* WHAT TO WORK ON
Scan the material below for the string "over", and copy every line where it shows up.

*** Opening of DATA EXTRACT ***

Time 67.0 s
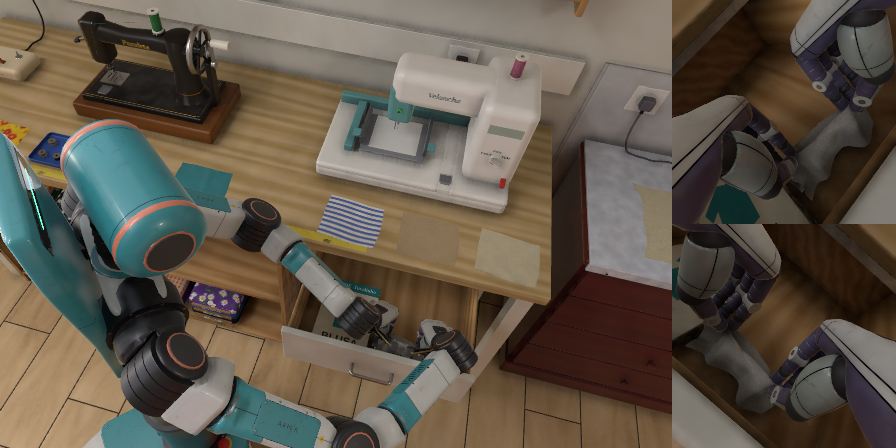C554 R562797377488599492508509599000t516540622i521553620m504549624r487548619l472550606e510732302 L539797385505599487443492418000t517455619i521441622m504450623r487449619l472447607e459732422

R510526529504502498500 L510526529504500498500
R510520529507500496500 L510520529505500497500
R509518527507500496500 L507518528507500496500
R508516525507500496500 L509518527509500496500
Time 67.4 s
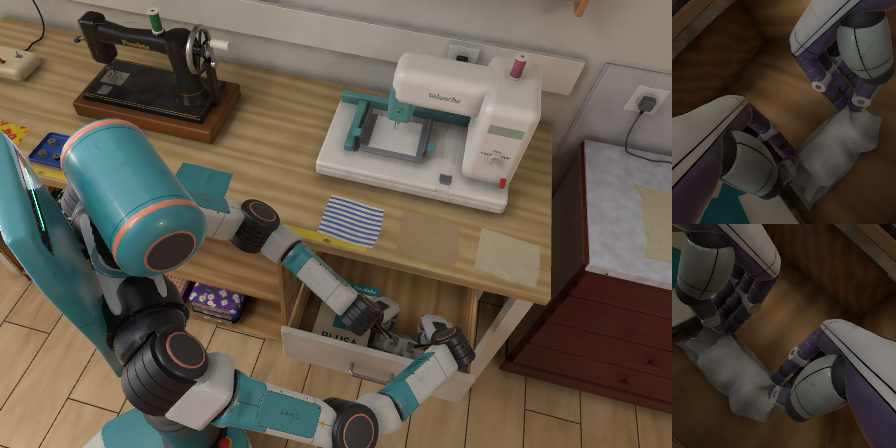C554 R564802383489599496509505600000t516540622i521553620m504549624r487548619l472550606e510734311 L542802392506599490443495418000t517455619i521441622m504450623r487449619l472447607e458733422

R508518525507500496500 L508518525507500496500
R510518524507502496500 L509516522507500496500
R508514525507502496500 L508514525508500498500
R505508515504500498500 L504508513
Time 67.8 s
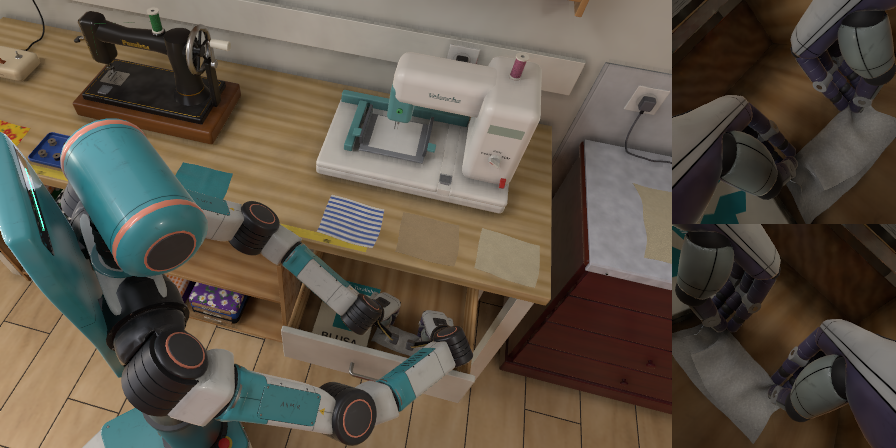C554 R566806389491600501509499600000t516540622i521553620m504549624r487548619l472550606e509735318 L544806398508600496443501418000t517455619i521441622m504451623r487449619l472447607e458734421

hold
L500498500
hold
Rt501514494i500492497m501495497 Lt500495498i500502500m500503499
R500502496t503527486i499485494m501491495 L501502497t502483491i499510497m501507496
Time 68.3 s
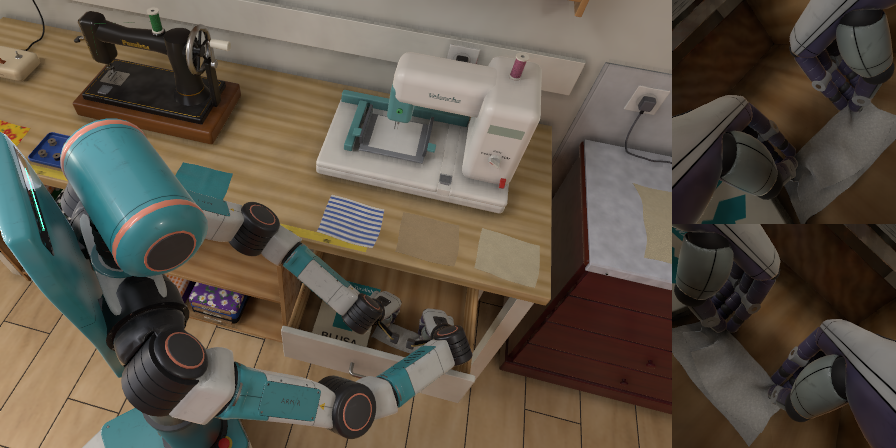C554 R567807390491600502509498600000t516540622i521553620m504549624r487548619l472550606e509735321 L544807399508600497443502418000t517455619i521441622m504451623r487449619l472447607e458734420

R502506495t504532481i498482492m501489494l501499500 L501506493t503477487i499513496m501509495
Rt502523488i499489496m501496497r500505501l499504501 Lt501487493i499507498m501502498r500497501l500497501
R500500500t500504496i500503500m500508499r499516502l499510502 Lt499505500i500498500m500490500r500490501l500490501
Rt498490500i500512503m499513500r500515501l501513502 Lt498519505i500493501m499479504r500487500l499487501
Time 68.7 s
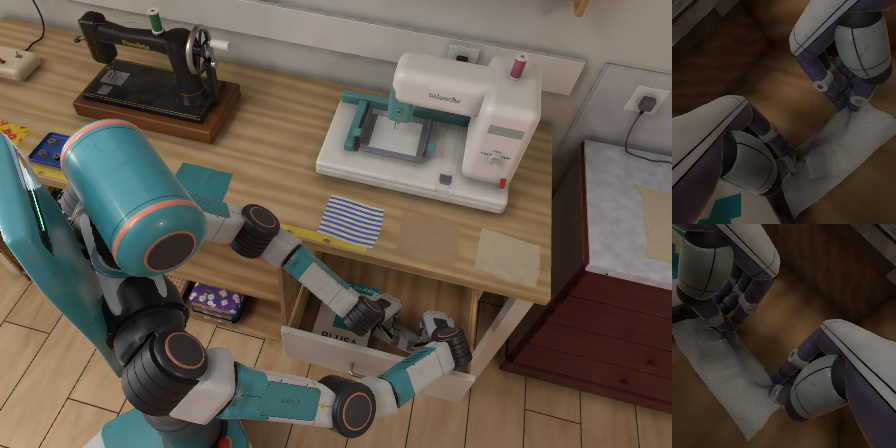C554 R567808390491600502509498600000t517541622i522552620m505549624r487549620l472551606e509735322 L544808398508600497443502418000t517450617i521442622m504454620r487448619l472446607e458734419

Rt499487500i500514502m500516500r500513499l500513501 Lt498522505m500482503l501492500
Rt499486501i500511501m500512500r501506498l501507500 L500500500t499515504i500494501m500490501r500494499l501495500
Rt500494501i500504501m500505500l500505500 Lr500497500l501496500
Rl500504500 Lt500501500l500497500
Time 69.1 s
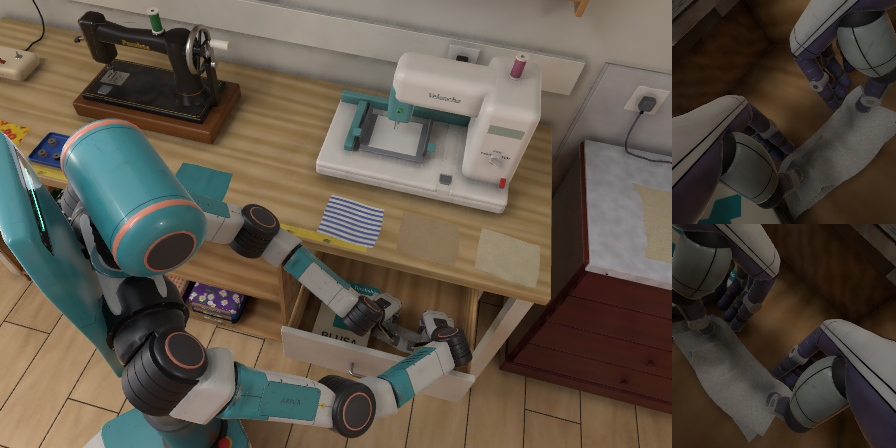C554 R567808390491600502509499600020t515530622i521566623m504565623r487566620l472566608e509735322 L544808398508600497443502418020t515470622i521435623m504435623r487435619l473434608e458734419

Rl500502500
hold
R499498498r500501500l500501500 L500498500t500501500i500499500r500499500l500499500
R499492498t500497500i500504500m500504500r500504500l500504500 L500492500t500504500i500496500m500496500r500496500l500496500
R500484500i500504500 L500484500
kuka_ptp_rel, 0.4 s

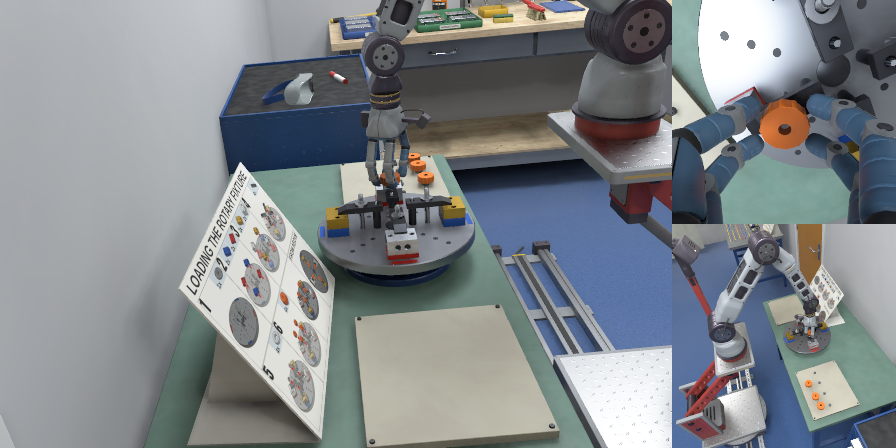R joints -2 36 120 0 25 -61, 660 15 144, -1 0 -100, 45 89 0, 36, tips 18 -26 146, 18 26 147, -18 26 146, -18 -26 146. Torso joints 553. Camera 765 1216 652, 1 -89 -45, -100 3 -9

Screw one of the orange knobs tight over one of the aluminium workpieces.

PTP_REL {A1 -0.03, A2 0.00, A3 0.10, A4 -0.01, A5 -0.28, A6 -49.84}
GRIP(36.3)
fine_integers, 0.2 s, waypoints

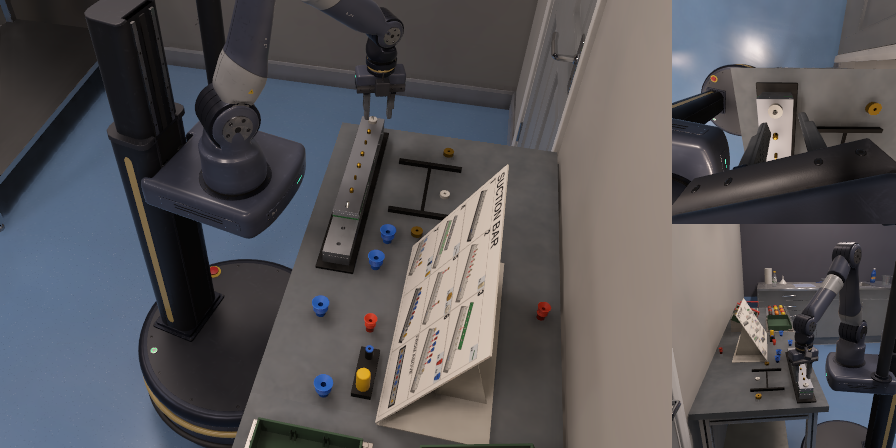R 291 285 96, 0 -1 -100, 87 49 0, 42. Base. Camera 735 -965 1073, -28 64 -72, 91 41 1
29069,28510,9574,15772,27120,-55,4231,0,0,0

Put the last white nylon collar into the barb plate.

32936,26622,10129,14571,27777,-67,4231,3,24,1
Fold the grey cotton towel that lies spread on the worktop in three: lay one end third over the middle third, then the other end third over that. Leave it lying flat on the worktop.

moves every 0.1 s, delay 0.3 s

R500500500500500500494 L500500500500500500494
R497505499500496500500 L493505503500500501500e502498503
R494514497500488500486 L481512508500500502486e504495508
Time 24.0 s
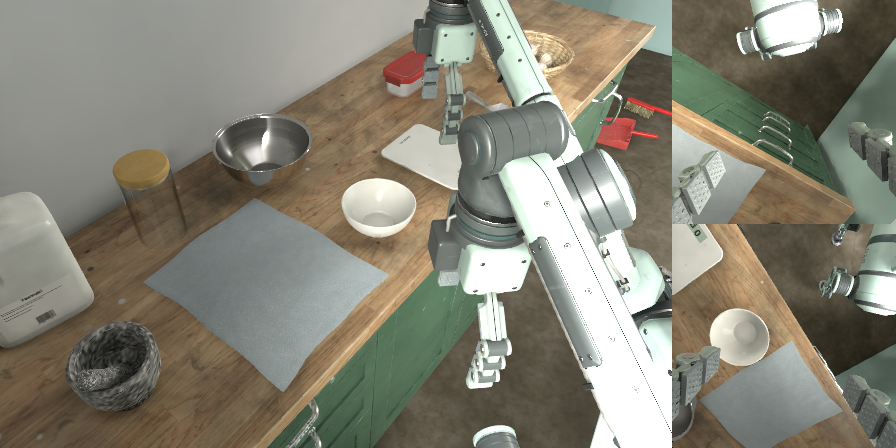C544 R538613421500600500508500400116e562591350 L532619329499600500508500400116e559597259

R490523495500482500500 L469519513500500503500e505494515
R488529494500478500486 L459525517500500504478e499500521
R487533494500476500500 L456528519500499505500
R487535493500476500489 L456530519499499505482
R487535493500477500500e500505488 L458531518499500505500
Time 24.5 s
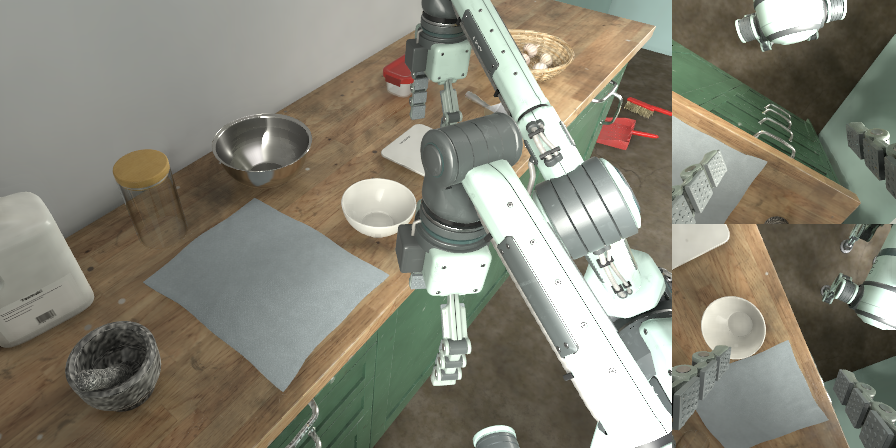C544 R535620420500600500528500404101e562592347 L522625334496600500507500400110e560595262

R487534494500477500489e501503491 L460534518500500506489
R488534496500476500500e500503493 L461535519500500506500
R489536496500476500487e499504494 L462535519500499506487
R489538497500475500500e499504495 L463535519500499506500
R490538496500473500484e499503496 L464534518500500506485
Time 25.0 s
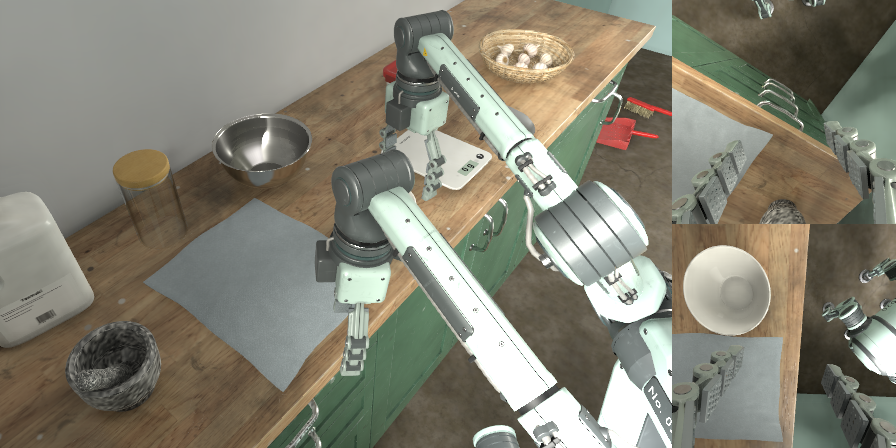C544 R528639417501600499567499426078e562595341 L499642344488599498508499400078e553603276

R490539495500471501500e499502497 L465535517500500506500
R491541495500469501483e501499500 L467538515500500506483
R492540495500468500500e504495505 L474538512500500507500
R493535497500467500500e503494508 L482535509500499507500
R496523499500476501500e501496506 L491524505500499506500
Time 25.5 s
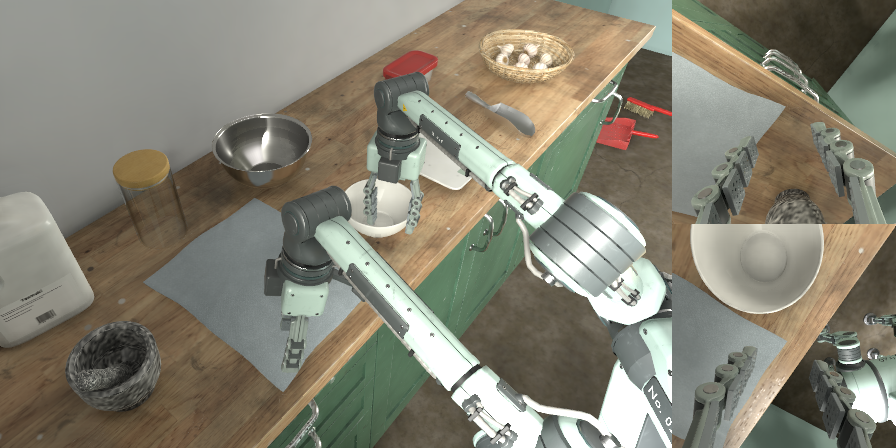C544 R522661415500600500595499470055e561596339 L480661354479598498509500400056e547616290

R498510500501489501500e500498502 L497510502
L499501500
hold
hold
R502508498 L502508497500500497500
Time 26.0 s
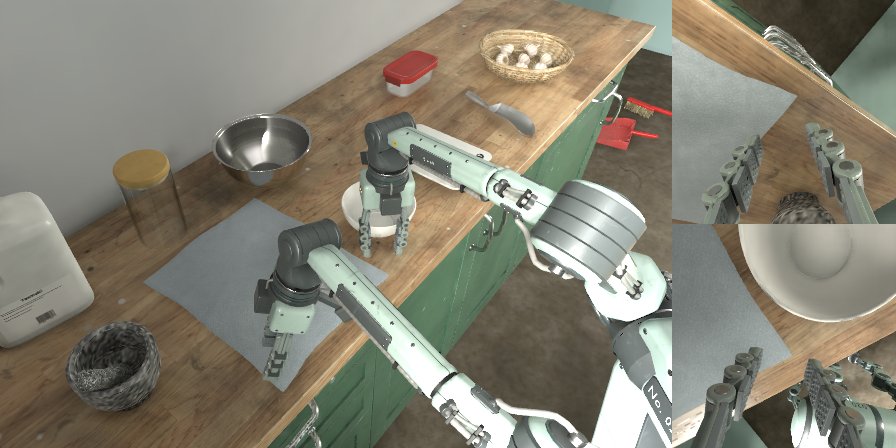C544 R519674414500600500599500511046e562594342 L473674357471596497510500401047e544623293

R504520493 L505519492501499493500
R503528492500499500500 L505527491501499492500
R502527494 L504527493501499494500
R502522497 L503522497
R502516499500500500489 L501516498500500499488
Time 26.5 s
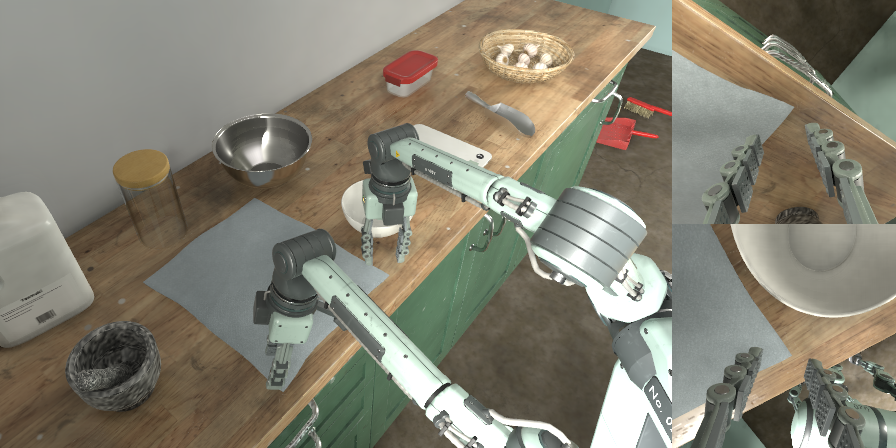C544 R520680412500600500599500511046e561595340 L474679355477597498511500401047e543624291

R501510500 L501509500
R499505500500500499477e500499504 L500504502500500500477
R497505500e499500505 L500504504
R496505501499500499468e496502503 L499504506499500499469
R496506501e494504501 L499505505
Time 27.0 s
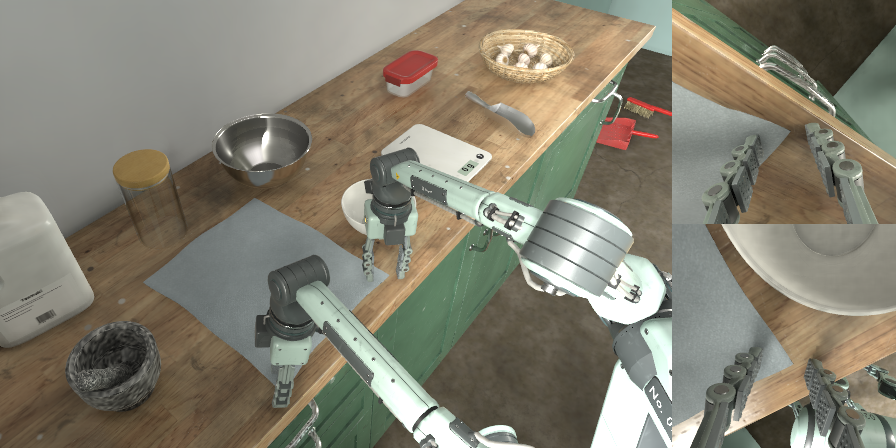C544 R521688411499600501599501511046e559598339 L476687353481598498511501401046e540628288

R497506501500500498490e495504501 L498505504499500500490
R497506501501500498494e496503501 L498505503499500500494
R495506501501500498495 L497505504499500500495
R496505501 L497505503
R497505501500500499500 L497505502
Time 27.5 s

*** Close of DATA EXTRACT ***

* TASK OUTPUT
Screw one of the orange knobs tight over one of the aluminium workpieces.
Fold the grey cotton towel that lies spread on the worktop in three: lay one end third over the middle third, then the other end third over that. Leave it lying flat on the worktop.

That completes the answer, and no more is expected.